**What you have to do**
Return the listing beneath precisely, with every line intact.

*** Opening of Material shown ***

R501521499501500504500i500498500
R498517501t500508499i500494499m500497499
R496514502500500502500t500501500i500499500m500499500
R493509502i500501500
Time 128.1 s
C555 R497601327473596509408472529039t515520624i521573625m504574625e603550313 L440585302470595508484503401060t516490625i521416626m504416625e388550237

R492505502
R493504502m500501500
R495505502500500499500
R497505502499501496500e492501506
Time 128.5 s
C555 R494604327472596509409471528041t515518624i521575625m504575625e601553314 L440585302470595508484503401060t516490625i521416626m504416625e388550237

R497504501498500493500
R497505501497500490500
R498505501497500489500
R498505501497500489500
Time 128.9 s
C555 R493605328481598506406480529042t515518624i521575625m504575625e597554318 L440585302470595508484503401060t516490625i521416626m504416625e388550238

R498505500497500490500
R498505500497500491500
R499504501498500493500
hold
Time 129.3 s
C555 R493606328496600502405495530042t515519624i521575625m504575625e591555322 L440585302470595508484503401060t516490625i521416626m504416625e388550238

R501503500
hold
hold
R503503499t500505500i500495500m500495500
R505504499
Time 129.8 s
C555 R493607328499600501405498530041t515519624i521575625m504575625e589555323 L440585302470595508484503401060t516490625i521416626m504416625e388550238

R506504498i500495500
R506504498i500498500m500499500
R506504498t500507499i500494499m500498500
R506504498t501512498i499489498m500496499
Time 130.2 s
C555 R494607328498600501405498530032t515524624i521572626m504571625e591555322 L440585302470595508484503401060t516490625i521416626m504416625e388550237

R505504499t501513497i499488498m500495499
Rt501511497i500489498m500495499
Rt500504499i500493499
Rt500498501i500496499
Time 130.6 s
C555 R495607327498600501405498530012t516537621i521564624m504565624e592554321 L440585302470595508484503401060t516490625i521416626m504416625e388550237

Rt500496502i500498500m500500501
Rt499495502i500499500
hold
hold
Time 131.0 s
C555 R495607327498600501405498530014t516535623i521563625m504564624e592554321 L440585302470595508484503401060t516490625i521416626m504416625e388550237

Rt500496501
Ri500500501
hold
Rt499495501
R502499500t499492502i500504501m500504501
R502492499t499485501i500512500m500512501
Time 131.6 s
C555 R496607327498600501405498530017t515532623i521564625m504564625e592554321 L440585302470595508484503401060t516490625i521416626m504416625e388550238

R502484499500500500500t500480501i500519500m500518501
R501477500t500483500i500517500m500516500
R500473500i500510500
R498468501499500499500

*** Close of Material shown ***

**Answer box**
R501521499501500504500i500498500
R498517501t500508499i500494499m500497499
R496514502500500502500t500501500i500499500m500499500
R493509502i500501500
Time 128.1 s
C555 R497601327473596509408472529039t515520624i521573625m504574625e603550313 L440585302470595508484503401060t516490625i521416626m504416625e388550237

R492505502
R493504502m500501500
R495505502500500499500
R497505502499501496500e492501506
Time 128.5 s
C555 R494604327472596509409471528041t515518624i521575625m504575625e601553314 L440585302470595508484503401060t516490625i521416626m504416625e388550237

R497504501498500493500
R497505501497500490500
R498505501497500489500
R498505501497500489500
Time 128.9 s
C555 R493605328481598506406480529042t515518624i521575625m504575625e597554318 L440585302470595508484503401060t516490625i521416626m504416625e388550238

R498505500497500490500
R498505500497500491500
R499504501498500493500
hold
Time 129.3 s
C555 R493606328496600502405495530042t515519624i521575625m504575625e591555322 L440585302470595508484503401060t516490625i521416626m504416625e388550238

R501503500
hold
hold
R503503499t500505500i500495500m500495500
R505504499
Time 129.8 s
C555 R493607328499600501405498530041t515519624i521575625m504575625e589555323 L440585302470595508484503401060t516490625i521416626m504416625e388550238

R506504498i500495500
R506504498i500498500m500499500
R506504498t500507499i500494499m500498500
R506504498t501512498i499489498m500496499
Time 130.2 s
C555 R494607328498600501405498530032t515524624i521572626m504571625e591555322 L440585302470595508484503401060t516490625i521416626m504416625e388550237

R505504499t501513497i499488498m500495499
Rt501511497i500489498m500495499
Rt500504499i500493499
Rt500498501i500496499
Time 130.6 s
C555 R495607327498600501405498530012t516537621i521564624m504565624e592554321 L440585302470595508484503401060t516490625i521416626m504416625e388550237

Rt500496502i500498500m500500501
Rt499495502i500499500
hold
hold
Time 131.0 s
C555 R495607327498600501405498530014t516535623i521563625m504564624e592554321 L440585302470595508484503401060t516490625i521416626m504416625e388550237

Rt500496501
Ri500500501
hold
Rt499495501
R502499500t499492502i500504501m500504501
R502492499t499485501i500512500m500512501
Time 131.6 s
C555 R496607327498600501405498530017t515532623i521564625m504564625e592554321 L440585302470595508484503401060t516490625i521416626m504416625e388550238

R502484499500500500500t500480501i500519500m500518501
R501477500t500483500i500517500m500516500
R500473500i500510500
R498468501499500499500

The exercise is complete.